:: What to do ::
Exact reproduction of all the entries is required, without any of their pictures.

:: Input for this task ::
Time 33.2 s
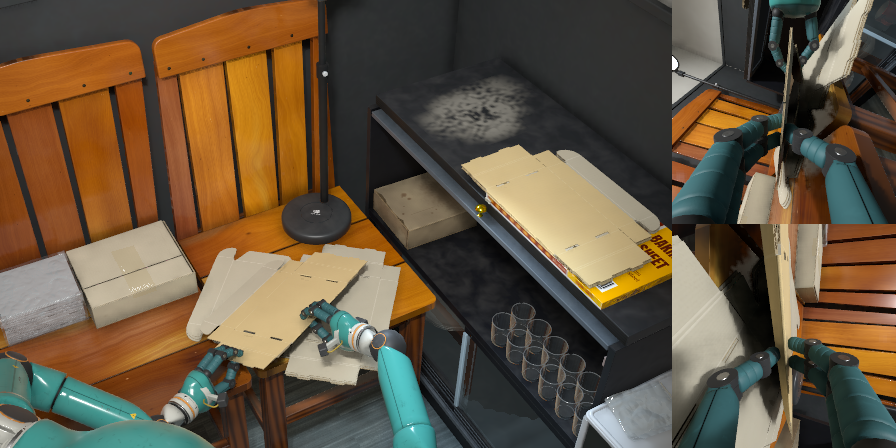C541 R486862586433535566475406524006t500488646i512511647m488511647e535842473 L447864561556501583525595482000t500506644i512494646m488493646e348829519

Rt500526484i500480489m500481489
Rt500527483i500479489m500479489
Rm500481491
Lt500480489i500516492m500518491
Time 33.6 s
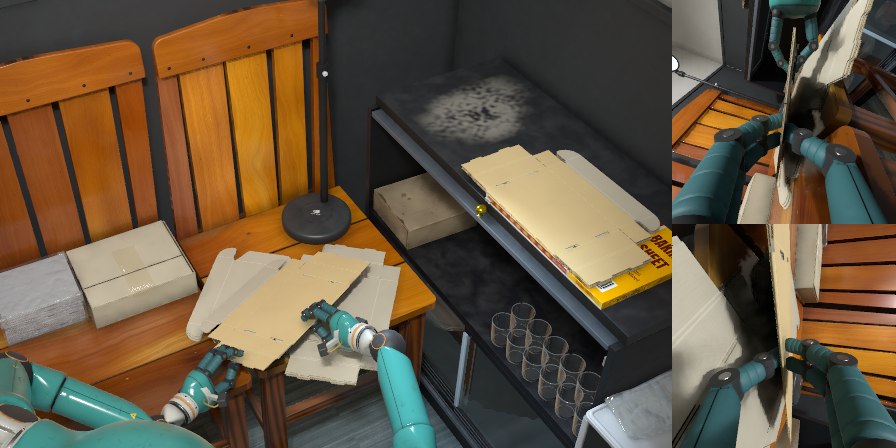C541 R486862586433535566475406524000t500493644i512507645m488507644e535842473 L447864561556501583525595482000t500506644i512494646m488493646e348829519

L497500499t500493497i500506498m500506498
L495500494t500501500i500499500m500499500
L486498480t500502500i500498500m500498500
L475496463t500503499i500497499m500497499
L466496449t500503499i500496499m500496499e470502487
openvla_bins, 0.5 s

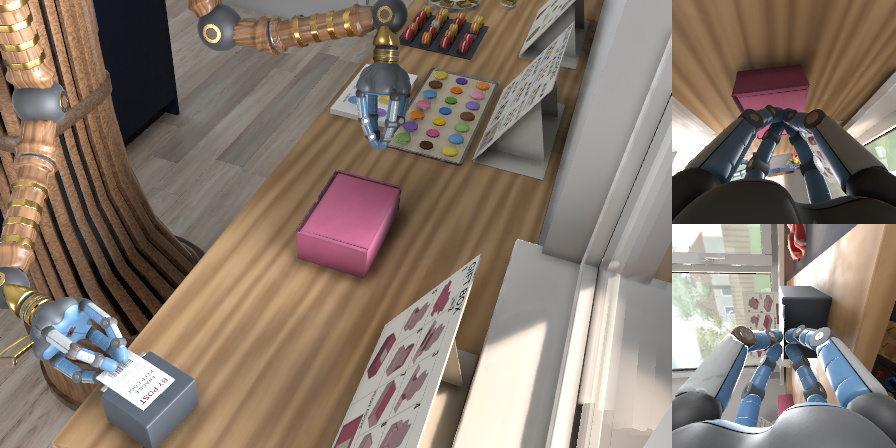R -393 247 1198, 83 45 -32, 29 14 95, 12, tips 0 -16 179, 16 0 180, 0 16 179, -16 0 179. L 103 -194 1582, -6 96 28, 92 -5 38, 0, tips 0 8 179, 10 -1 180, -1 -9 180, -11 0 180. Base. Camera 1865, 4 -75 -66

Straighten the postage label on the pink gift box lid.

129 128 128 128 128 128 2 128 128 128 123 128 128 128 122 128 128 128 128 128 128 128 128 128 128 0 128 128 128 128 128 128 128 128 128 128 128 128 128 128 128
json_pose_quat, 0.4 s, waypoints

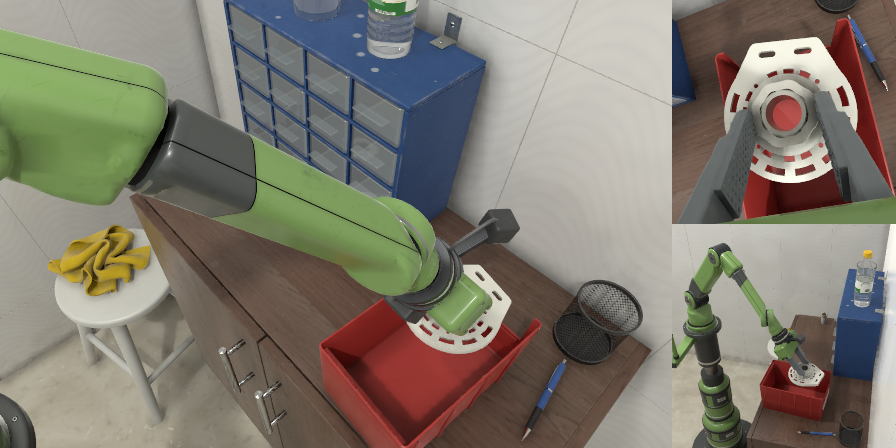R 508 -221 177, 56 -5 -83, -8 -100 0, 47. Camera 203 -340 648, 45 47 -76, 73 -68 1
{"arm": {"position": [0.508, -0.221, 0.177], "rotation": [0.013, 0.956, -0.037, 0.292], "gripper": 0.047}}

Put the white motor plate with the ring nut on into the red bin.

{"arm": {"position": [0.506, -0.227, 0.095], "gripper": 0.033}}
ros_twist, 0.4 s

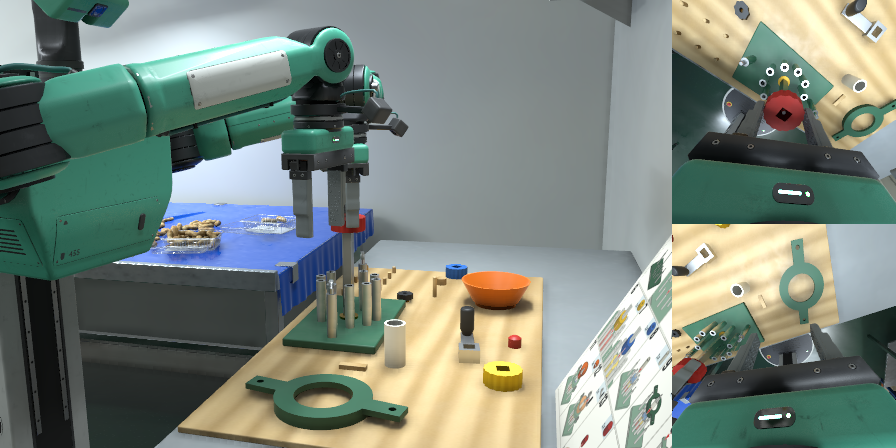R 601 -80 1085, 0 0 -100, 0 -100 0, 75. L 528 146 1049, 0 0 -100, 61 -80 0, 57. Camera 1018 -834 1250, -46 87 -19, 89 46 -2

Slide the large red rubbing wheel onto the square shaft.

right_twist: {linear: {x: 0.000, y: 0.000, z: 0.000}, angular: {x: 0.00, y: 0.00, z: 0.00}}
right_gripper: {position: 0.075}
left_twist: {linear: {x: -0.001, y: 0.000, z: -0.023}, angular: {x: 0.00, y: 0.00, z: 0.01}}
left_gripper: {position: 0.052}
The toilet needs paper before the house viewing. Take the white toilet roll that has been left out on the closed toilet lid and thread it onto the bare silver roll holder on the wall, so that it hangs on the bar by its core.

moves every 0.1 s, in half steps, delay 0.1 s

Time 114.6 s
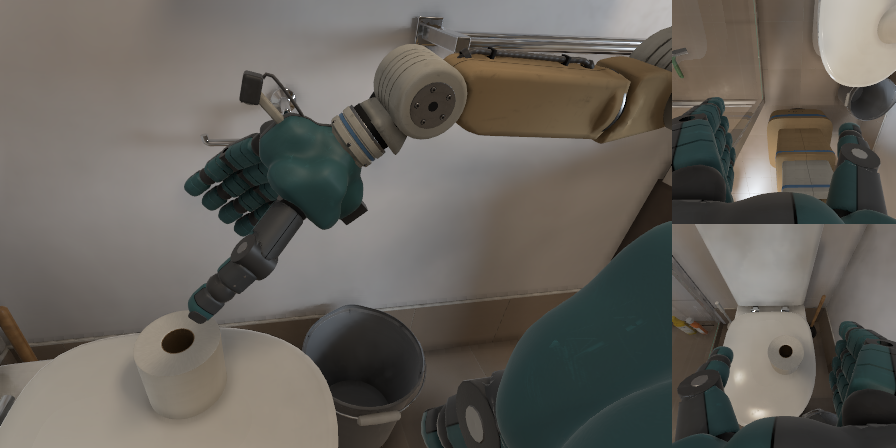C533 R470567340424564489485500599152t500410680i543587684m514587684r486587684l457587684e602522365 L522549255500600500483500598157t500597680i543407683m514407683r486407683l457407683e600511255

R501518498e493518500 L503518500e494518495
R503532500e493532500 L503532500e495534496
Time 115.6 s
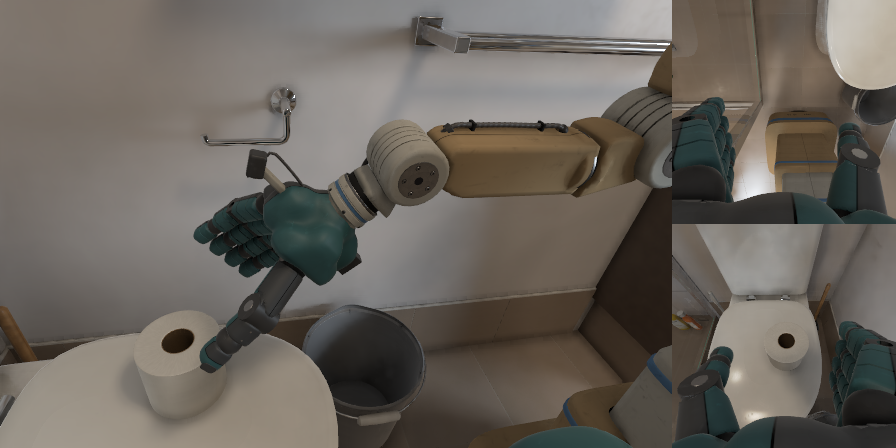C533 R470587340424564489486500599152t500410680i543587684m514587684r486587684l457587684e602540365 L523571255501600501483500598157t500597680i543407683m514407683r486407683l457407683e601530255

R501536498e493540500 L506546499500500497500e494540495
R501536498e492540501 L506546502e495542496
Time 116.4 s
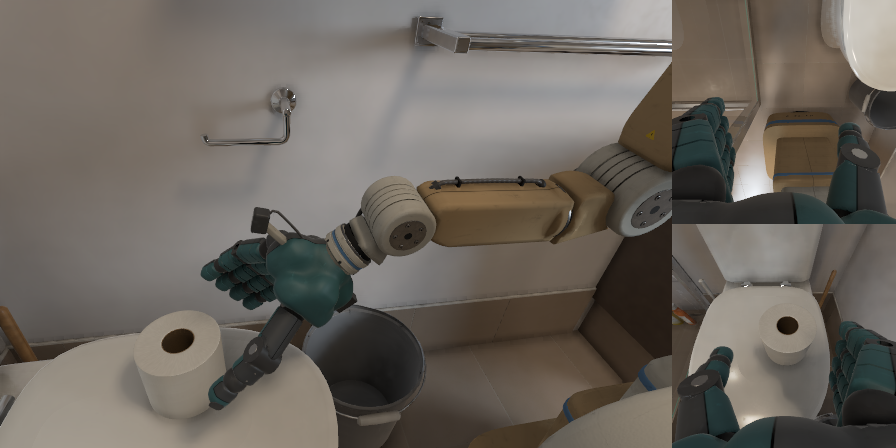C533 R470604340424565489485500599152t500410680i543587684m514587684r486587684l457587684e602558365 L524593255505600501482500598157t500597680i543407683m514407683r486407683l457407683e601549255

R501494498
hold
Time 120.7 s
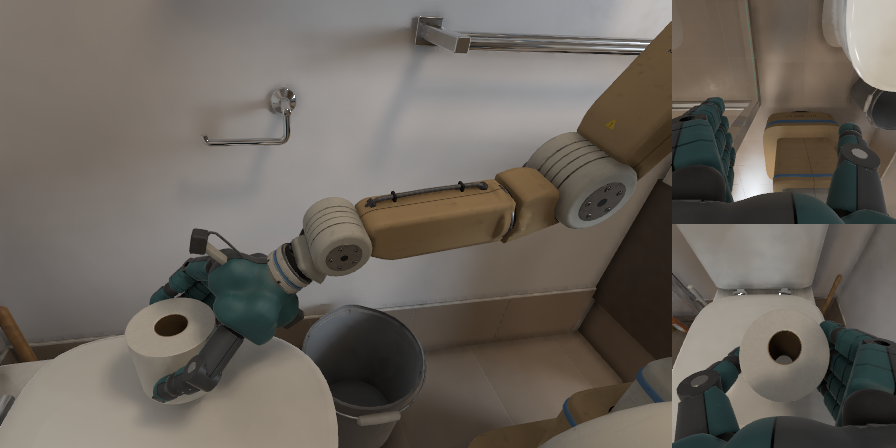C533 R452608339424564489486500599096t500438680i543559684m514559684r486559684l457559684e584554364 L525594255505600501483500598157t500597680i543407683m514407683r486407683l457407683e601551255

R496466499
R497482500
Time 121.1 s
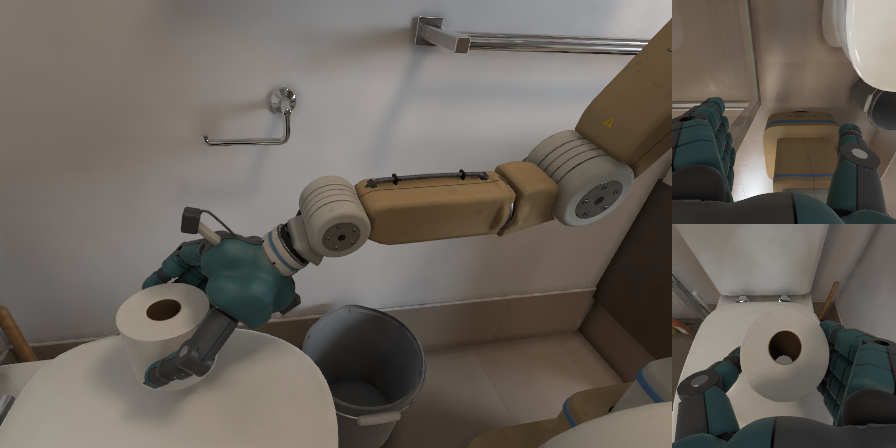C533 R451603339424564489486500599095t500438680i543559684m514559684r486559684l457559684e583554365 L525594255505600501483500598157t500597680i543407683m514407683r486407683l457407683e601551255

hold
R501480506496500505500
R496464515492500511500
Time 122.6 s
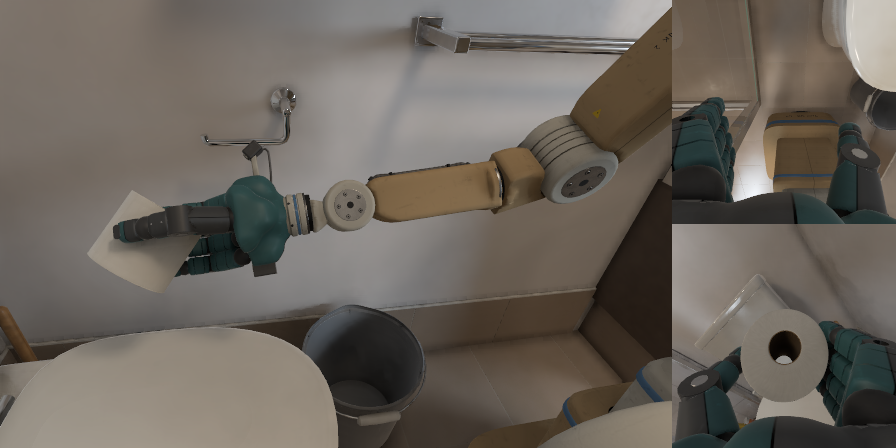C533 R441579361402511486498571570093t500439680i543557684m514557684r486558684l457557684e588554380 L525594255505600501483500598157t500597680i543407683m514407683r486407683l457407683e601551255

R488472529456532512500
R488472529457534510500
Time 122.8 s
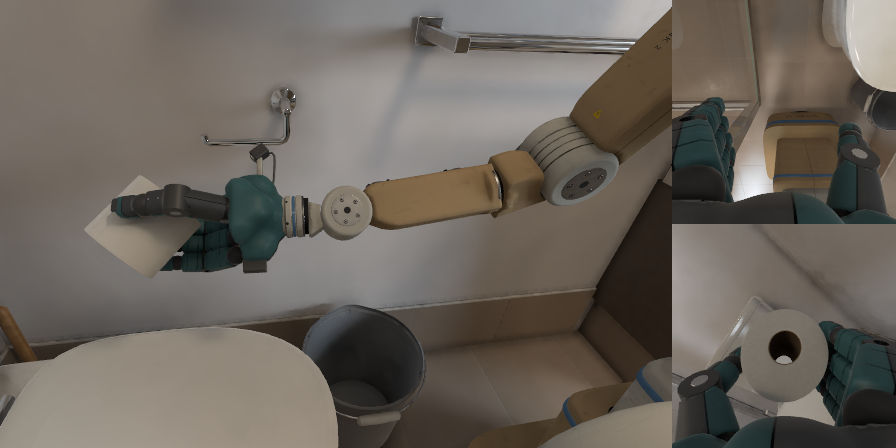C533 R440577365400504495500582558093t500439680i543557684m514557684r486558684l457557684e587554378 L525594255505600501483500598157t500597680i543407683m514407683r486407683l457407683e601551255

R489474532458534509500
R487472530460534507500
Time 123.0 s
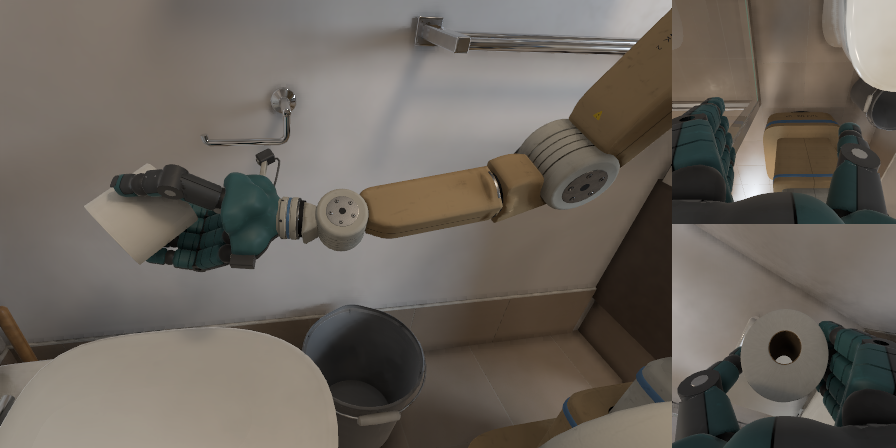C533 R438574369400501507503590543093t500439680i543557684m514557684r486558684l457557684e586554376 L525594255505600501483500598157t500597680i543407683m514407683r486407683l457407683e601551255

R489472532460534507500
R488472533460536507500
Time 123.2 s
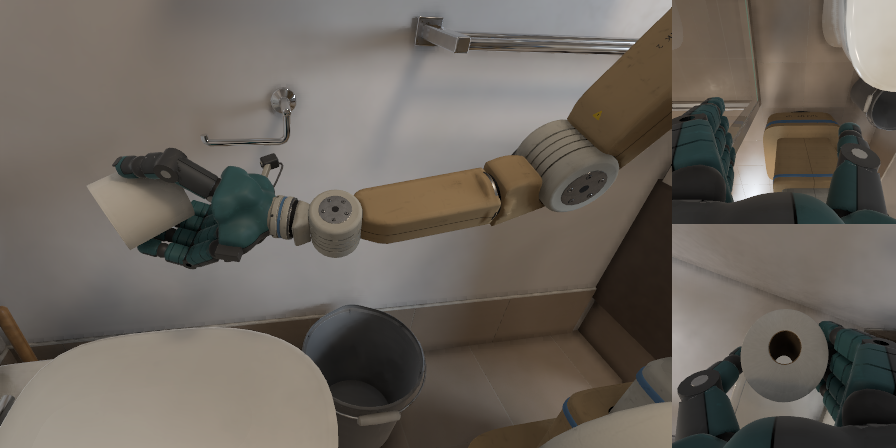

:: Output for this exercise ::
Time 33.2 s
C541 R486862586433535566475406524006t500488646i512511647m488511647e535842473 L447864561556501583525595482000t500506644i512494646m488493646e348829519

Rt500526484i500480489m500481489
Rt500527483i500479489m500479489
Rm500481491
Lt500480489i500516492m500518491
Time 33.6 s
C541 R486862586433535566475406524000t500493644i512507645m488507644e535842473 L447864561556501583525595482000t500506644i512494646m488493646e348829519

L497500499t500493497i500506498m500506498
L495500494t500501500i500499500m500499500
L486498480t500502500i500498500m500498500
L475496463t500503499i500497499m500497499
L466496449t500503499i500496499m500496499e470502487
openvla_bins, 0.5 s

R -393 247 1198, 83 45 -32, 29 14 95, 12, tips 0 -16 179, 16 0 180, 0 16 179, -16 0 179. L 103 -194 1582, -6 96 28, 92 -5 38, 0, tips 0 8 179, 10 -1 180, -1 -9 180, -11 0 180. Base. Camera 1865, 4 -75 -66

Straighten the postage label on the pink gift box lid.

129 128 128 128 128 128 2 128 128 128 123 128 128 128 122 128 128 128 128 128 128 128 128 128 128 0 128 128 128 128 128 128 128 128 128 128 128 128 128 128 128
json_pose_quat, 0.4 s, waypoints

R 508 -221 177, 56 -5 -83, -8 -100 0, 47. Camera 203 -340 648, 45 47 -76, 73 -68 1
{"arm": {"position": [0.508, -0.221, 0.177], "rotation": [0.013, 0.956, -0.037, 0.292], "gripper": 0.047}}

Put the white motor plate with the ring nut on into the red bin.

{"arm": {"position": [0.506, -0.227, 0.095], "gripper": 0.033}}
ros_twist, 0.4 s

R 601 -80 1085, 0 0 -100, 0 -100 0, 75. L 528 146 1049, 0 0 -100, 61 -80 0, 57. Camera 1018 -834 1250, -46 87 -19, 89 46 -2

Slide the large red rubbing wheel onto the square shaft.

right_twist: {linear: {x: 0.000, y: 0.000, z: 0.000}, angular: {x: 0.00, y: 0.00, z: 0.00}}
right_gripper: {position: 0.075}
left_twist: {linear: {x: -0.001, y: 0.000, z: -0.023}, angular: {x: 0.00, y: 0.00, z: 0.01}}
left_gripper: {position: 0.052}
The toilet needs paper before the house viewing. Take the white toilet roll that has been left out on the closed toilet lid and thread it onto the bare silver roll holder on the wall, so that it hangs on the bar by its core.

moves every 0.1 s, in half steps, delay 0.1 s

Time 114.6 s
C533 R470567340424564489485500599152t500410680i543587684m514587684r486587684l457587684e602522365 L522549255500600500483500598157t500597680i543407683m514407683r486407683l457407683e600511255

R501518498e493518500 L503518500e494518495
R503532500e493532500 L503532500e495534496
Time 115.6 s
C533 R470587340424564489486500599152t500410680i543587684m514587684r486587684l457587684e602540365 L523571255501600501483500598157t500597680i543407683m514407683r486407683l457407683e601530255

R501536498e493540500 L506546499500500497500e494540495
R501536498e492540501 L506546502e495542496
Time 116.4 s
C533 R470604340424565489485500599152t500410680i543587684m514587684r486587684l457587684e602558365 L524593255505600501482500598157t500597680i543407683m514407683r486407683l457407683e601549255

R501494498
hold
Time 120.7 s
C533 R452608339424564489486500599096t500438680i543559684m514559684r486559684l457559684e584554364 L525594255505600501483500598157t500597680i543407683m514407683r486407683l457407683e601551255

R496466499
R497482500
Time 121.1 s
C533 R451603339424564489486500599095t500438680i543559684m514559684r486559684l457559684e583554365 L525594255505600501483500598157t500597680i543407683m514407683r486407683l457407683e601551255

hold
R501480506496500505500
R496464515492500511500
Time 122.6 s
C533 R441579361402511486498571570093t500439680i543557684m514557684r486558684l457557684e588554380 L525594255505600501483500598157t500597680i543407683m514407683r486407683l457407683e601551255

R488472529456532512500
R488472529457534510500
Time 122.8 s
C533 R440577365400504495500582558093t500439680i543557684m514557684r486558684l457557684e587554378 L525594255505600501483500598157t500597680i543407683m514407683r486407683l457407683e601551255

R489474532458534509500
R487472530460534507500
Time 123.0 s
C533 R438574369400501507503590543093t500439680i543557684m514557684r486558684l457557684e586554376 L525594255505600501483500598157t500597680i543407683m514407683r486407683l457407683e601551255

R489472532460534507500
R488472533460536507500
Time 123.2 s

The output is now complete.